Afghanistan: Girls urge Taliban to reopen schools as new academic year nears

A girls class at a school in the city of Kandahar. Sept. 2022. File photo.

With the new educational year set to start on March 22, Afghan girls are increasingly calling for the reopening of their schools, expressing concerns over their uncertain futures.

Since late 2021, secondary schools for girls have been closed, affecting over 1.1 million girls who are now out of school.

In an interview with Amu, Hamira, a student, shared her aspirations and frustrations. “I want to become a teacher, but the Taliban doesn’t allow me to study,” she said. The number of girls denied education is growing as the Taliban continue to keep their schools closed for the second consecutive year.

Shogofa, who has just completed grade six, is uncertain about her ability to continue her education. “I was in grade six. This year, I am in grade seven. I don’t know if the Taliban will allow it,” she expressed.

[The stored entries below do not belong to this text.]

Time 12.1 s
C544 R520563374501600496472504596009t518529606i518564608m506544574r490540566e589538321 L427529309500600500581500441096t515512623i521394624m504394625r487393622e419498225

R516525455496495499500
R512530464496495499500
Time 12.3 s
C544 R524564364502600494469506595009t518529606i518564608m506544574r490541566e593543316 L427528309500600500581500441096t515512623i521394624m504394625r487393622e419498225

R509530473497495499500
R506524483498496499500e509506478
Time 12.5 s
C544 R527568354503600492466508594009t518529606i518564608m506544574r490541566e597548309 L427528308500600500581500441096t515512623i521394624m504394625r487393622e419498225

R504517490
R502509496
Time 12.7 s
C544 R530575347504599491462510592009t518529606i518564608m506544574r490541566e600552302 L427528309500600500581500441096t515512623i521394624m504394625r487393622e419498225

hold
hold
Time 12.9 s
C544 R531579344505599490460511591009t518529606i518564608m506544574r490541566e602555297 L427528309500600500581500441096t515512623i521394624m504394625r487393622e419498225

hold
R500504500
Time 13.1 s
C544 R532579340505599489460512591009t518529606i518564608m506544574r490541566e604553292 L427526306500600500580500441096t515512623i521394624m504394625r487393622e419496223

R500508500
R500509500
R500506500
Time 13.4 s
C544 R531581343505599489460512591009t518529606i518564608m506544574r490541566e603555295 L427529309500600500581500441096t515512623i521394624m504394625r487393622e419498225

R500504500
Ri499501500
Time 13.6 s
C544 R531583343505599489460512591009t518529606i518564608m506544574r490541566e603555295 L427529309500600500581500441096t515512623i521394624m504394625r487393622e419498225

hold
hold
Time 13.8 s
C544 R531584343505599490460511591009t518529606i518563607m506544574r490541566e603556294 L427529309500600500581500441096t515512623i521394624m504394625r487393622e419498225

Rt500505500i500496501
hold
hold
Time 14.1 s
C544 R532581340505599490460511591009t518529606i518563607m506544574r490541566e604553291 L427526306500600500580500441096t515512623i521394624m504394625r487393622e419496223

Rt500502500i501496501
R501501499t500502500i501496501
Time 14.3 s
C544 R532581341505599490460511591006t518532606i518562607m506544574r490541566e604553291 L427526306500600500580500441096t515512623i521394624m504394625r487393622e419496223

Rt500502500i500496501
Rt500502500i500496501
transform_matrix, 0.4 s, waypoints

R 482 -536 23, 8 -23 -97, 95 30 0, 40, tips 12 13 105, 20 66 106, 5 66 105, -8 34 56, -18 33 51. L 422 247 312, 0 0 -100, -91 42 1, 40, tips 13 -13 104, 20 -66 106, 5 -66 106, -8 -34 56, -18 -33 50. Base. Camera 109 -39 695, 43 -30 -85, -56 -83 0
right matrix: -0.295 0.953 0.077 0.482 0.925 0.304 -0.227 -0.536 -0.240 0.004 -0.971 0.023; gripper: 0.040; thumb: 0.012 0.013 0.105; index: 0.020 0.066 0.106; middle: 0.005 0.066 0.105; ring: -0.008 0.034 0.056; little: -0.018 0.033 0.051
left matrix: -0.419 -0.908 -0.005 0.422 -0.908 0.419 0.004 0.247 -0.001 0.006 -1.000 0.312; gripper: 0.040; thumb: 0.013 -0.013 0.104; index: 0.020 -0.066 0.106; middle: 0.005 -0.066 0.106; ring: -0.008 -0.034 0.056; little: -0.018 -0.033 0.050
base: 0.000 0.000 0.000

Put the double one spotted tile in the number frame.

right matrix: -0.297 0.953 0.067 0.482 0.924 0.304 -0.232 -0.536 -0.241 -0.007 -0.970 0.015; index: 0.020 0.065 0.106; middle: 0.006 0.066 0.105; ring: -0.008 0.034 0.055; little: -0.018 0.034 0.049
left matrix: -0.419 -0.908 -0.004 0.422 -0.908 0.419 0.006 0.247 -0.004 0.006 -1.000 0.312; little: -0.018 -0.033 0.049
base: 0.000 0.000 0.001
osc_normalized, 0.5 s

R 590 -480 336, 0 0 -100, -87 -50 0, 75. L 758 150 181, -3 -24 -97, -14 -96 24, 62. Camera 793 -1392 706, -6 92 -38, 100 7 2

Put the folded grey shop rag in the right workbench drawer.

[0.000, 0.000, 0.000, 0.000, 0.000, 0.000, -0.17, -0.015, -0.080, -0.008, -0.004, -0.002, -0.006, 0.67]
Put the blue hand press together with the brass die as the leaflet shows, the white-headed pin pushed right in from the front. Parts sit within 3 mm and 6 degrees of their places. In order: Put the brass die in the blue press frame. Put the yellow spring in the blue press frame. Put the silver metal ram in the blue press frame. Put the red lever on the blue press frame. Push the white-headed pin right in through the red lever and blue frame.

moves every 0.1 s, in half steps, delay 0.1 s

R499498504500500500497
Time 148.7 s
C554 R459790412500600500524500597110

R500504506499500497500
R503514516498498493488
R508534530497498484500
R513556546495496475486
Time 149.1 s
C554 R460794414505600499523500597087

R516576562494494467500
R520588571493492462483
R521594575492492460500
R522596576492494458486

The closure extends beyond secondary schools, as the Taliban also shut down universities for female students in December 2022. University students reported struggling with mental pressure, anxiety, and depression due to being confined at home. Horia, a university student, lamented the disparity in educational opportunities: “The schools will open, but not for girls. Boys can continue their education, but girls are deprived of it.”

Taliban officials have not yet commented on whether they will reopen secondary and high schools for girls in the upcoming academic year. In March 2022, many girls were left in tears after being turned away from their schools.

At a gathering in Kabul on Thursday, Taliban Deputy Foreign Minister Sher Mohammad Abbas Stanikzai emphasized that education is “obligatory” for both men and women. Despite his public support for girls’ education, female students are calling for concrete actions to reopen their schools.

The Taliban has enforced strict restrictions on girls’ education and women’s work, including bans on school attendance above grade six and university education, as well as employment at NGOs. Despite international criticism, the Taliban leadership has shown no signs of easing these restrictions.